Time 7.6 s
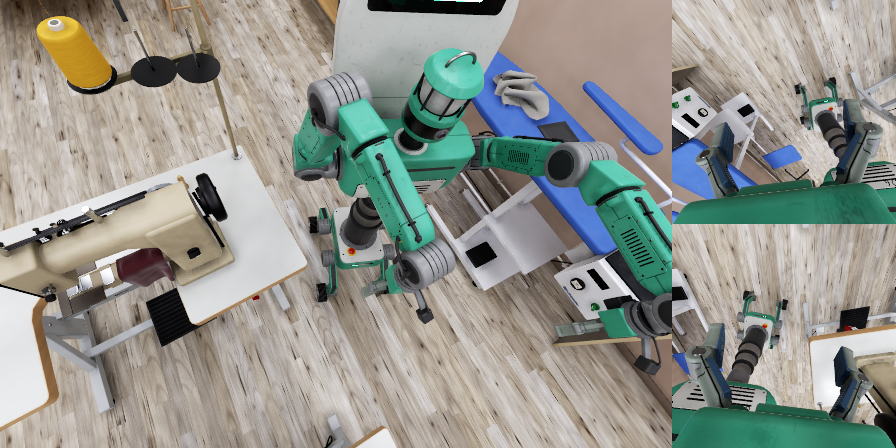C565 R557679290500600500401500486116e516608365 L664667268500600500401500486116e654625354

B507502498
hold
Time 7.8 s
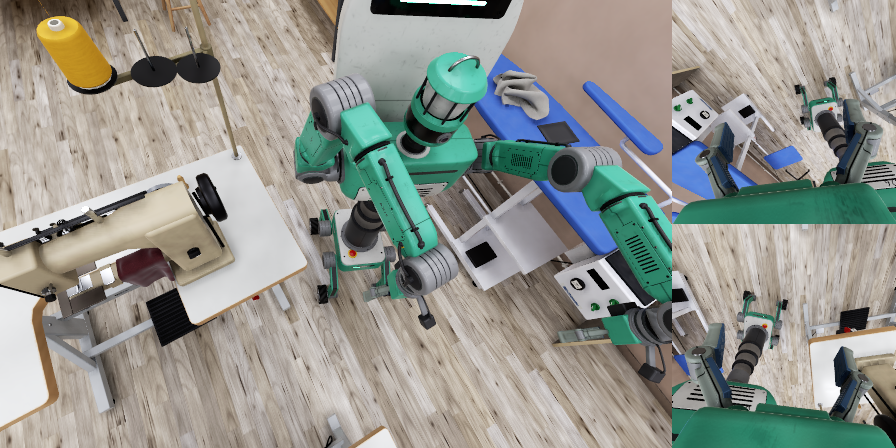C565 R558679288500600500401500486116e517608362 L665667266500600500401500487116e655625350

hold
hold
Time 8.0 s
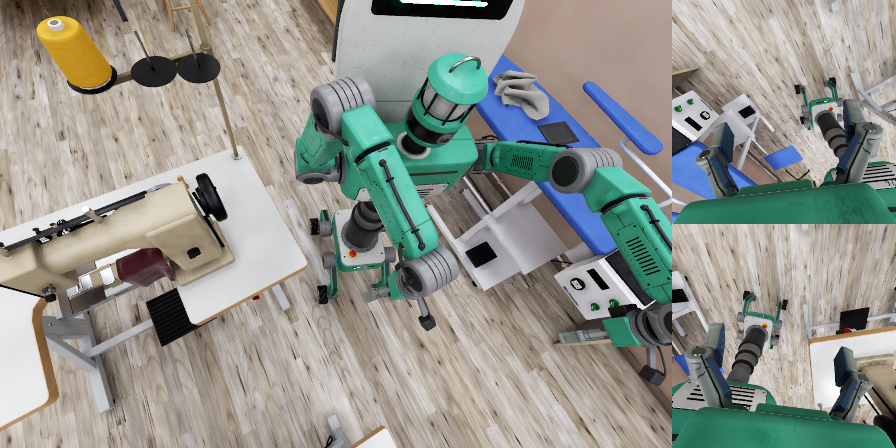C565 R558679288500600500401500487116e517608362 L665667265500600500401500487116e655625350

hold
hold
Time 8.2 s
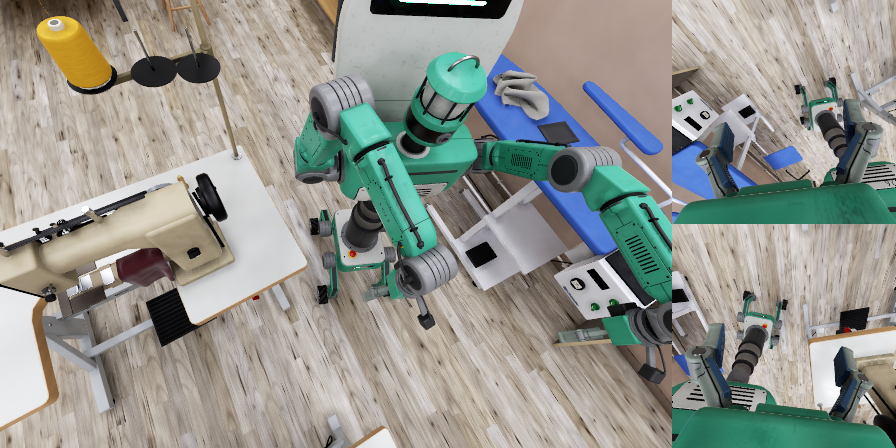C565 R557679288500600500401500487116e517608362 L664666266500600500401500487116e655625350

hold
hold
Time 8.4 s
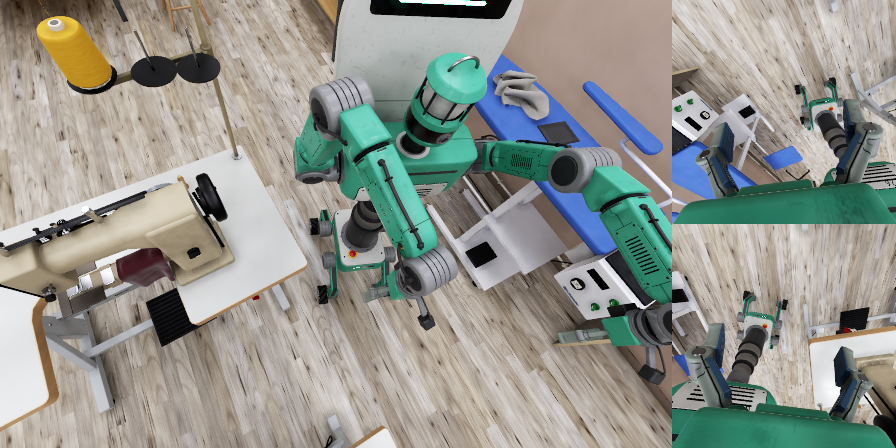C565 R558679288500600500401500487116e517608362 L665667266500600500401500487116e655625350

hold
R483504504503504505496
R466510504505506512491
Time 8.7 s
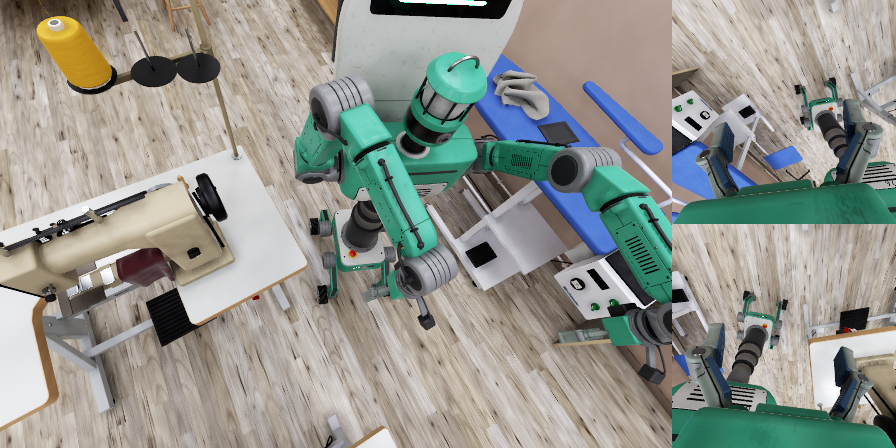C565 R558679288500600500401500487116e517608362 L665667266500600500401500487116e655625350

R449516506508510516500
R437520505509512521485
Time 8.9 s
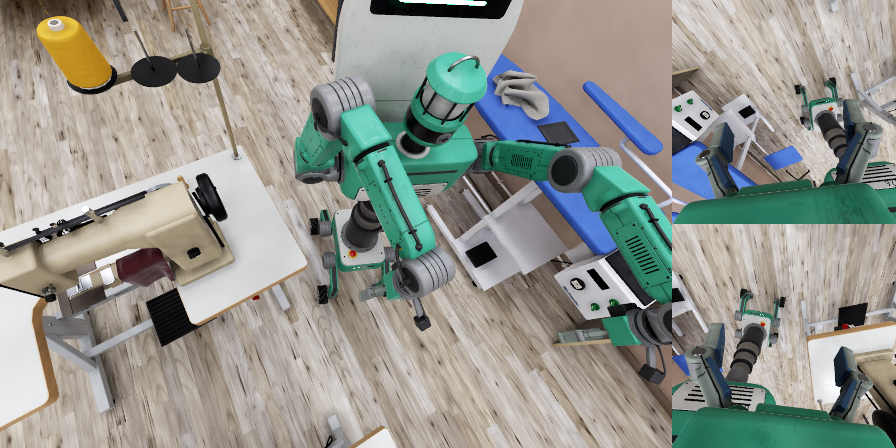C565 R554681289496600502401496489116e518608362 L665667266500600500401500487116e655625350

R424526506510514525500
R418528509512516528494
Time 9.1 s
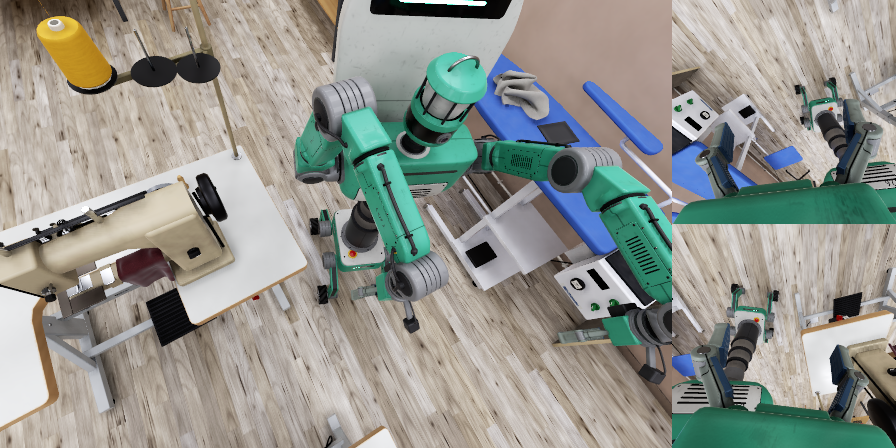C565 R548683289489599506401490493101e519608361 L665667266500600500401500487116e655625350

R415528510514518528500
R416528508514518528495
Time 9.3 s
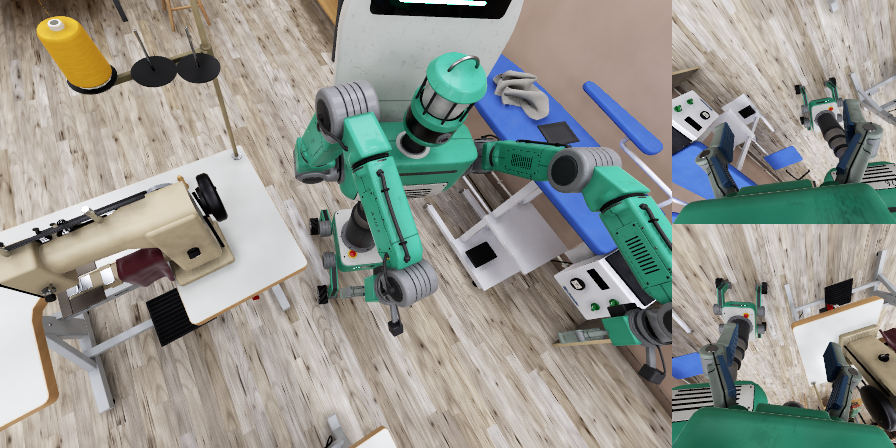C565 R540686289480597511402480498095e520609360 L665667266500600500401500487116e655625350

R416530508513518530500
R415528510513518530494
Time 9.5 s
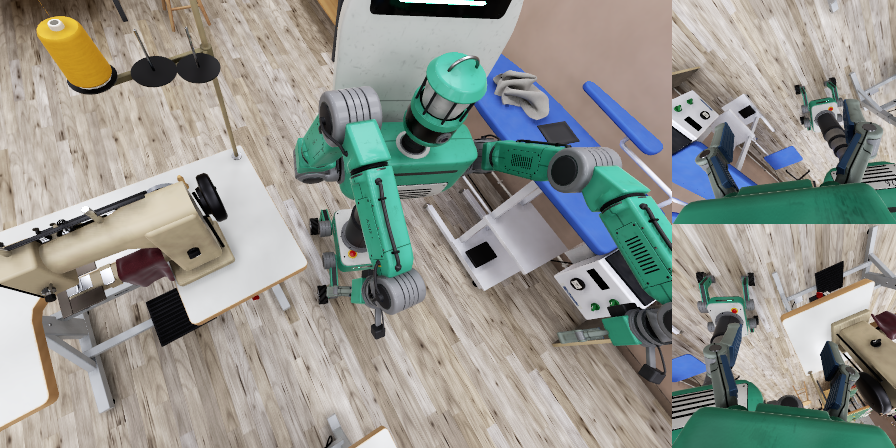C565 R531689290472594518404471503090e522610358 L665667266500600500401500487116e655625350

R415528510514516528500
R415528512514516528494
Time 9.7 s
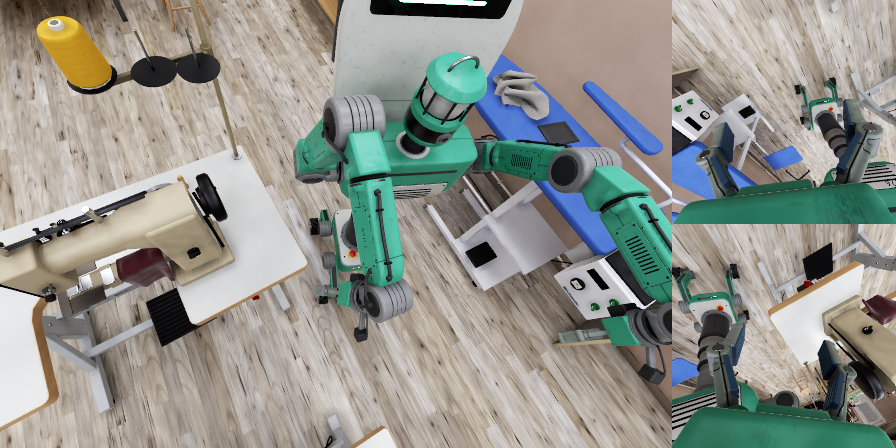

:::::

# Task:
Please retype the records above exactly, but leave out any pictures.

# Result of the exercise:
Time 7.6 s
C565 R557679290500600500401500486116e516608365 L664667268500600500401500486116e654625354

B507502498
hold
Time 7.8 s
C565 R558679288500600500401500486116e517608362 L665667266500600500401500487116e655625350

hold
hold
Time 8.0 s
C565 R558679288500600500401500487116e517608362 L665667265500600500401500487116e655625350

hold
hold
Time 8.2 s
C565 R557679288500600500401500487116e517608362 L664666266500600500401500487116e655625350

hold
hold
Time 8.4 s
C565 R558679288500600500401500487116e517608362 L665667266500600500401500487116e655625350

hold
R483504504503504505496
R466510504505506512491
Time 8.7 s
C565 R558679288500600500401500487116e517608362 L665667266500600500401500487116e655625350

R449516506508510516500
R437520505509512521485
Time 8.9 s
C565 R554681289496600502401496489116e518608362 L665667266500600500401500487116e655625350

R424526506510514525500
R418528509512516528494
Time 9.1 s
C565 R548683289489599506401490493101e519608361 L665667266500600500401500487116e655625350

R415528510514518528500
R416528508514518528495
Time 9.3 s
C565 R540686289480597511402480498095e520609360 L665667266500600500401500487116e655625350

R416530508513518530500
R415528510513518530494
Time 9.5 s
C565 R531689290472594518404471503090e522610358 L665667266500600500401500487116e655625350

R415528510514516528500
R415528512514516528494
Time 9.7 s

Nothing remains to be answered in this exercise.